Completely unrelated to what this post is about but I just have to ask: have you guys heard of aquafaba? It’s the water that beans and legumes like chickpeas have been soaked and/or cooked in (what we end up throwing out), that, did you know, has the miraculous ability to whip up into frothy peaks just like egg whites?! Vegan wonderland, right? I have seen recipes where it’s replaced eggs in meringues, macarons, mayo and even a very aerated chocolate mousse! Wild. I’m a skeptic though. This new discovery throws up a lot of questions in my head about its nutrient content—what about the phytates? I’ll however save this for another time when I’ve actually researched it a bit more (and when it’s pertinent to the post!) I’ve digressed enough. Now, onto the beef!

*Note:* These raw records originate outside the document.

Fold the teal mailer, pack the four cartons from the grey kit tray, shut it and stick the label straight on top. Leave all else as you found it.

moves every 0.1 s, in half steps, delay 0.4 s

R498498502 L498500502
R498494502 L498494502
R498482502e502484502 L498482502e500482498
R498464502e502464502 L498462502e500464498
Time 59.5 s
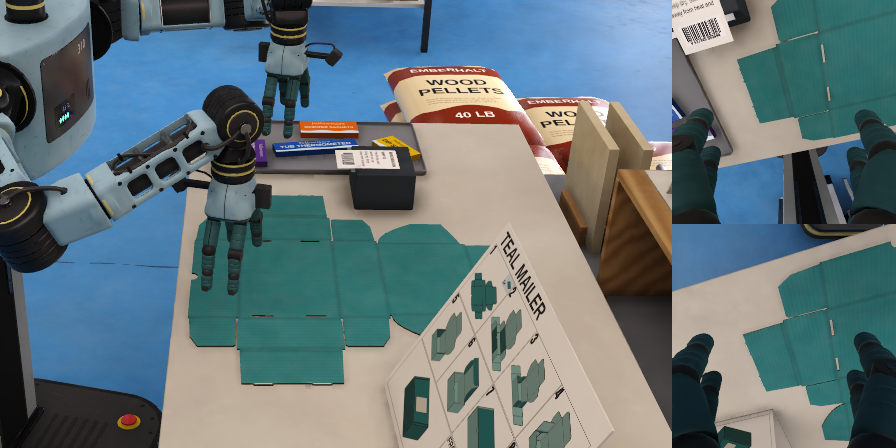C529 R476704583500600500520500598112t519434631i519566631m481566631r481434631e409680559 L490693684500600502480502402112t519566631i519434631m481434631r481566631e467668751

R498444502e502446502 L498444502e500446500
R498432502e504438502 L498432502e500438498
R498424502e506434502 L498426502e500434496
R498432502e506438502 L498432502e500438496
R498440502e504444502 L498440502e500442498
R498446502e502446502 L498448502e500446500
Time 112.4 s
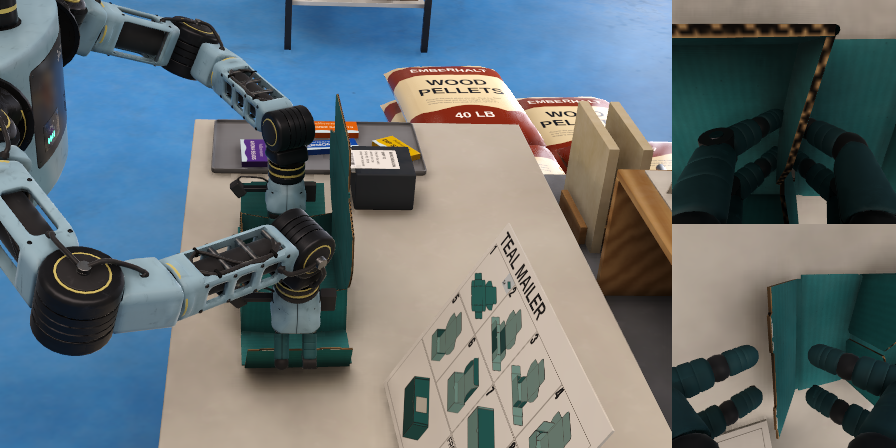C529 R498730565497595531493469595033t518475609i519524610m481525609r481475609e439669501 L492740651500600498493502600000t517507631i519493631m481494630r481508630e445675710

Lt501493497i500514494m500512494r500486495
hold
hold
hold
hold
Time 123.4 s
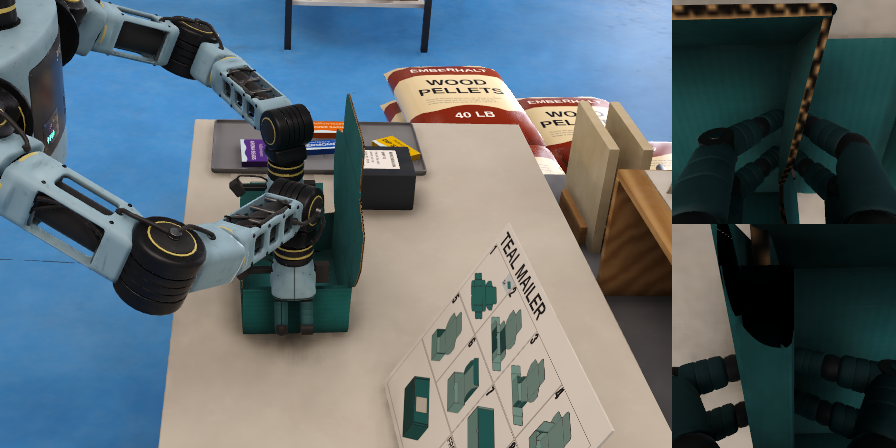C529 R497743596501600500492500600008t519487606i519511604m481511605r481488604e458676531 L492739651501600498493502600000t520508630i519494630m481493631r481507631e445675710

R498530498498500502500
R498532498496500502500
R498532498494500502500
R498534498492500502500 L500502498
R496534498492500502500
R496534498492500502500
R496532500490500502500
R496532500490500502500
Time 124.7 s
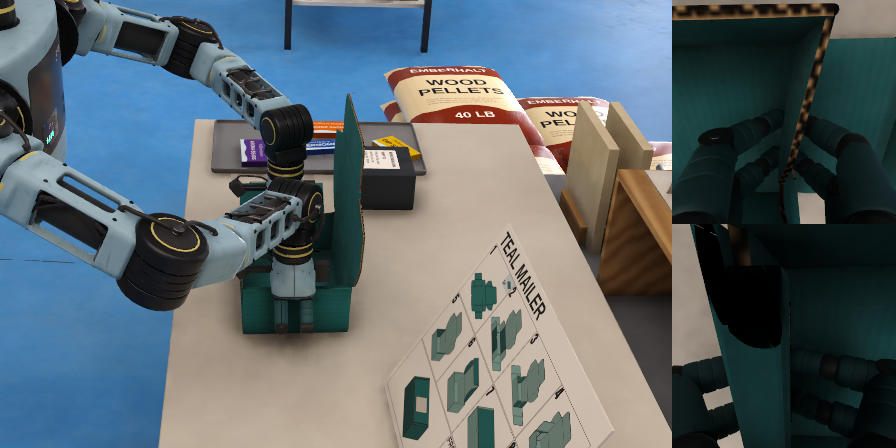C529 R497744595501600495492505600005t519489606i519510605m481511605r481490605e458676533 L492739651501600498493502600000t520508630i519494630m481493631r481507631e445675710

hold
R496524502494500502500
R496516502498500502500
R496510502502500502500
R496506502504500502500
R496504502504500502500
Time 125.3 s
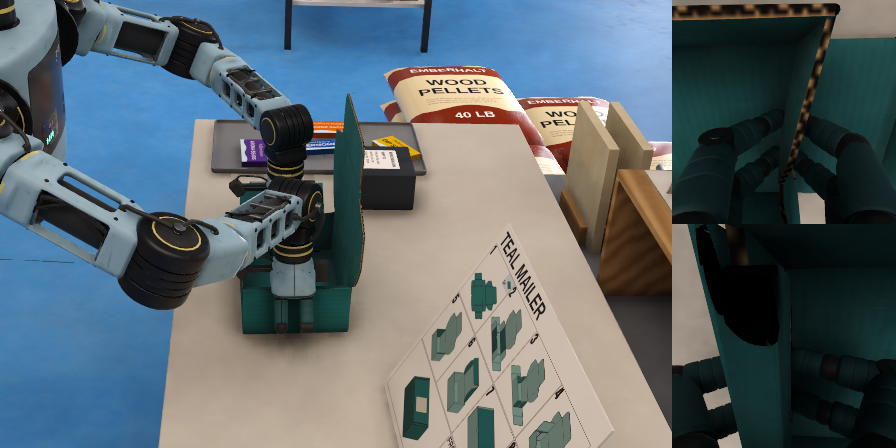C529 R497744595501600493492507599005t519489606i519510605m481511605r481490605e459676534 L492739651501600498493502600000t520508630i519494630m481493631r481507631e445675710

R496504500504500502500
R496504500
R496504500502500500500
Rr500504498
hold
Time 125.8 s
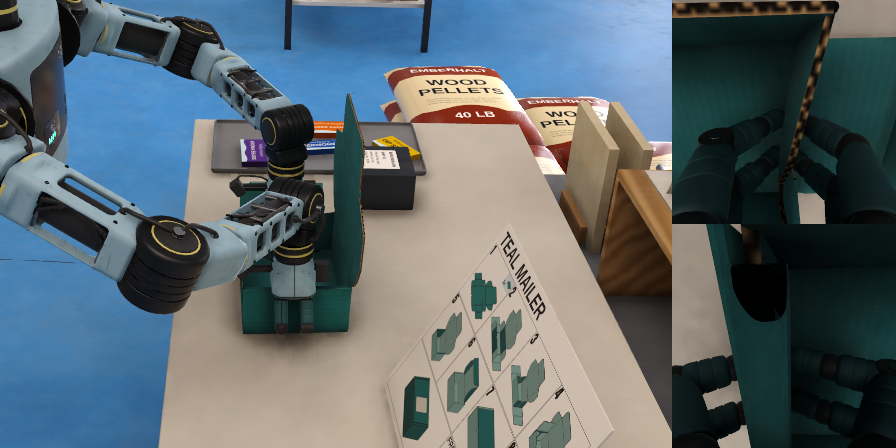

Erachi ularthiyathu is what this ‘dry fry’ is called in Malayalam and is a very popular dish in Keralan cuisine. Cubes of beef are cooked until tender with ground spices and tossed with coconut slivers (not grated like you’d find in other recipes that call for coconut; these are scooped out of its shell and sliced into thin pieces). But really where the magic lies is in the final step where lots of shallots, curry leaves, garlic and shards of ginger are tempered in aromatic coconut oil before being stirred into the beef. Writing this just made my mouth water!
For my birthday last year, a friend sent me a cookbook with some really great Syrian Christian recipes in it along with her family’s recipe for this dish. So it comes as an uncanny coincidence that after procrastinating on this post for so long, I’ve finally managed to have it up today—on her birthday!
Her beef fry called for a ‘meat masala’—a blend of certain distinct spices that’s made and stored specifically for certain dishes (not unlike the garam masala) but since I don’t have my own version of it, I tweaked and added/changed quantities of the other ingredients accordingly. After a little bit of trial and error, this version is the one that I’ve steadied myself on now.
- 500 grams beef, cut into 1/2 inch cubes
- 1 cup shallots, finely chopped
- 5 cloves of garlic, cut into thin rounds
- 2 inch piece of ginger, julienned
- 1 tsp chilli powder
- 3 1/2 tbsp coriander powder
- 1 tsp garam masala
- 1/2 tsp Freshly ground black pepper
- 1/4 tsp turmeric powder
- 3 green chillies, slit lengthwise
- 1/4 cup coconut, cut into long, thin pieces
- 2 tsp vinegar
- 4 sprigs of curry leaves
- 3 tbsp coconut oil
- Salt, to taste
- Add chilli powder, coriander powder and garam masala to a small dry pan under low heat and move it around with a spatula until aromatic, about 1 minute. Make sure to turn off the heat as soon as you start to smell the spices, not any longer, as they will burn very quickly. Retain the pan.
- Tip the spices into a pressure cooker along with the beef, vinegar, salt, turmeric powder and 1 ½ cups of water. Cook on a medium flame until tender (the amount of time will depend on the size and type of pressure cooker you use. Mine is a medium-sized one, and it took about 20 minutes). Alternatively you can cook it in a heavy-bottomed, covered pot. Just make sure to add enough water and check often so the spices don’t catch and burn at the bottom.
- Once the beef is completely tender, place it back on the hob, turn the heat up to high and let most of the water evaporate. You want the pieces to be dry with just the spices clinging to them. Set aside.
- Heat coconut oil in a pan (use the same one you toasted the spices in) and add the shallots. Sauté until well browned, about 2-4 minutes. Add the green chillies, curry leaves, ginger and garlic and toss for another minute. Take it off the heat and add to the beef along with the coconut pieces. Stir well to combine. Serve immediately with rice or Indian breads. Can be made in advance and refrigerated for up to 4 days or frozen for up to a month.
* Any cut of beef that works for slow-cooking (stewing beef) would be suitable to use here.
* Can be made in advance and refrigerated for up to 4 days or frozen for up to a month.
* Adapted from Naomi Varghese and Lathika George.